Where a single-celled amoeba moves to find food, human cells migrate as part of complex bodily functions like immunity. Disease-fighting cells for instance move toward bacteria and cells infected with viruses, which they target for destruction. Unfortunately, the same cells can mistakenly attack the body's own cells or drive inflammation too far, worsening the problem they rushed in to solve.
A team of researchers at the University of Rochester Medical Center has been studying proteins called integrins that enable T cells, a major subset of immune cells, to migrate.
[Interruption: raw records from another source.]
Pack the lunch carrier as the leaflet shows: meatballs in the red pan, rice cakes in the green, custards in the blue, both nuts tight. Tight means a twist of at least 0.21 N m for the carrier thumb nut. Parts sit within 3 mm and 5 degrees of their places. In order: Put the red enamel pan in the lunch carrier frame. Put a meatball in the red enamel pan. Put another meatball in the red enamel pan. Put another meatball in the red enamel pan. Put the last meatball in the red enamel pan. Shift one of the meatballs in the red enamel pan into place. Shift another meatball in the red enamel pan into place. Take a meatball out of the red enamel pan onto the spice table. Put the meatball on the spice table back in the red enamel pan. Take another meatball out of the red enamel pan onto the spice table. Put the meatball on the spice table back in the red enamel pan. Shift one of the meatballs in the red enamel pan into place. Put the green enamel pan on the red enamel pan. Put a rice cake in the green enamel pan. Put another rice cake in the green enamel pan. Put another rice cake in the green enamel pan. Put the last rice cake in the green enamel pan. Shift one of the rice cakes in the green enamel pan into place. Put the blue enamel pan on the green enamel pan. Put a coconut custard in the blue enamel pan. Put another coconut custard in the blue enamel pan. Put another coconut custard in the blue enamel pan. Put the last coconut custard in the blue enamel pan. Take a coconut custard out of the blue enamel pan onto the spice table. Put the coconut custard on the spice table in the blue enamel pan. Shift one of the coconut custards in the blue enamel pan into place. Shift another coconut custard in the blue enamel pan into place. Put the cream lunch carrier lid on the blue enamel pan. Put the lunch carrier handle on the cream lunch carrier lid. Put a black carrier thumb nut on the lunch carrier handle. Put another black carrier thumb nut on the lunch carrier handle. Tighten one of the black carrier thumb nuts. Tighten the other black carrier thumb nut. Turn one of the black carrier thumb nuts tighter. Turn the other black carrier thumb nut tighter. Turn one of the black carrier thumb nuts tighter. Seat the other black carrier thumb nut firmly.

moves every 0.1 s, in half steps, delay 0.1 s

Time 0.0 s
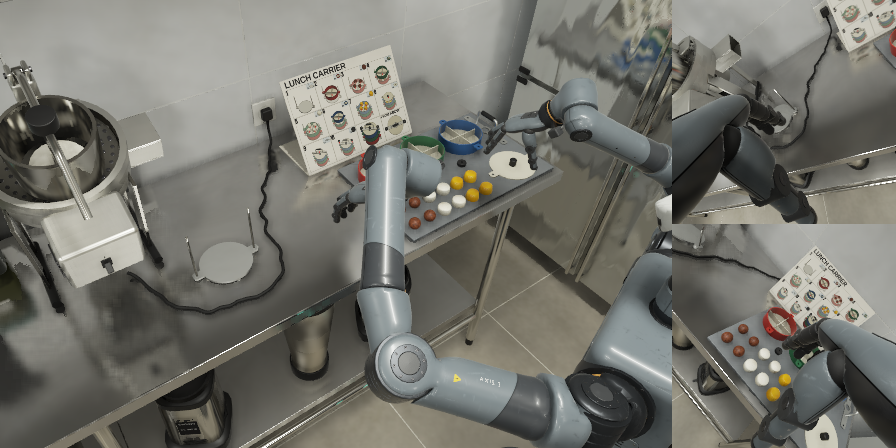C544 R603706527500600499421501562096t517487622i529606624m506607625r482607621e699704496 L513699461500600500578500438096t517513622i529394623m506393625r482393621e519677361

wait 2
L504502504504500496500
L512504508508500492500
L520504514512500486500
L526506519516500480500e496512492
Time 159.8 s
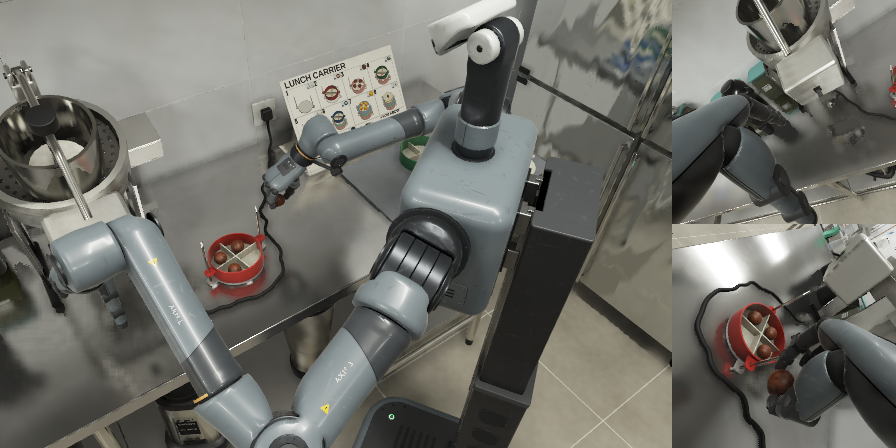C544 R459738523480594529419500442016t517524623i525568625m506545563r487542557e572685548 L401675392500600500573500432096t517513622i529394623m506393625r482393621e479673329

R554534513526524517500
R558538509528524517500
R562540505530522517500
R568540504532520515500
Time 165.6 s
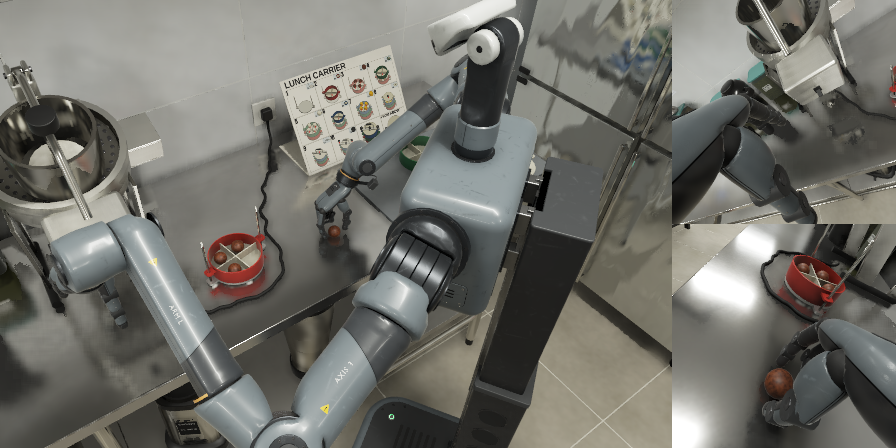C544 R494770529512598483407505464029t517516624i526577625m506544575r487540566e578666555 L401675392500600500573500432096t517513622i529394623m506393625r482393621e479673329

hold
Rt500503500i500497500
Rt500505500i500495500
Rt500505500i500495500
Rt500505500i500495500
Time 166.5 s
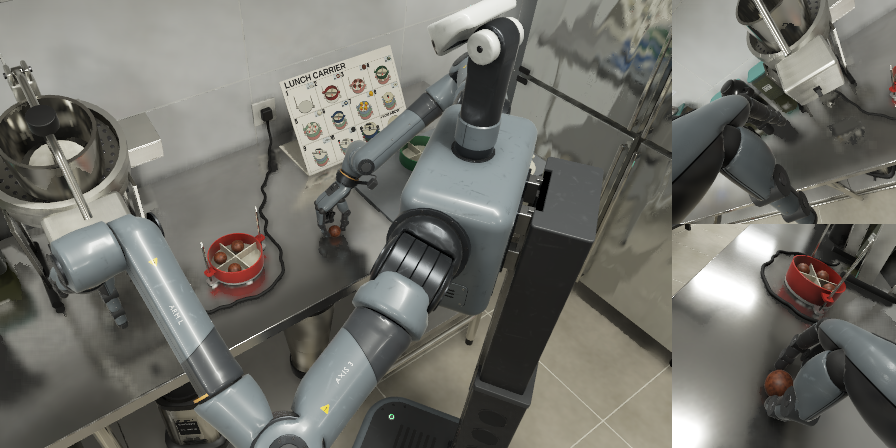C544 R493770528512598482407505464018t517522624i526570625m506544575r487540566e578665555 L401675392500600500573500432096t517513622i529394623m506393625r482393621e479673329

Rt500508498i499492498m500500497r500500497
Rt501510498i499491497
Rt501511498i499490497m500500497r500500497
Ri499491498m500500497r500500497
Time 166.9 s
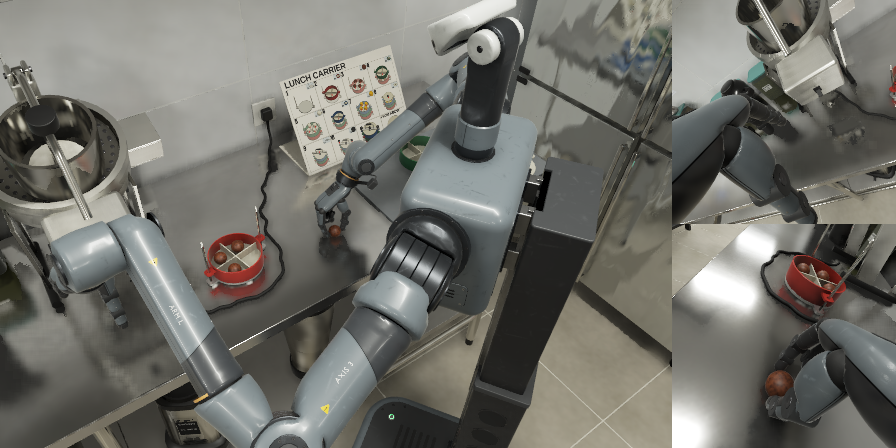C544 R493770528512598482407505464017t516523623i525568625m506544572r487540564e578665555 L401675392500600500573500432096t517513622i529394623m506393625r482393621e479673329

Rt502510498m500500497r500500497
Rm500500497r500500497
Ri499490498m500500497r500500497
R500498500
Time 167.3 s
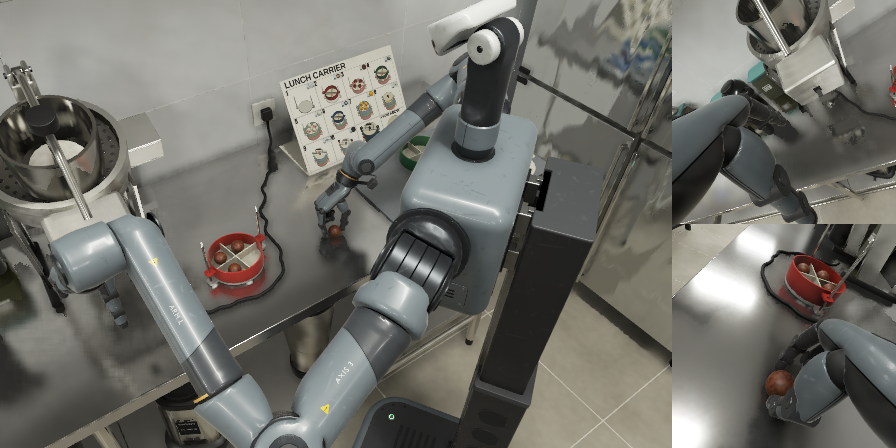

The integrin-related mechanisms described for the first time in the current paper suggest a way to shut down only those T cells currently in the act of disease-related migration, while leaving in place reserves needed in the likely event that another infection occurs during treatment. Making the mechanistic discoveries possible was a successful effort by the team to capture on video the first detailed images of fast-migrating T cells and the behavior of key proteins related to migration, which had been tagged with fluorescence. Twelve videos of T cells, and their key migration proteins, in action are part of the publication and are available online.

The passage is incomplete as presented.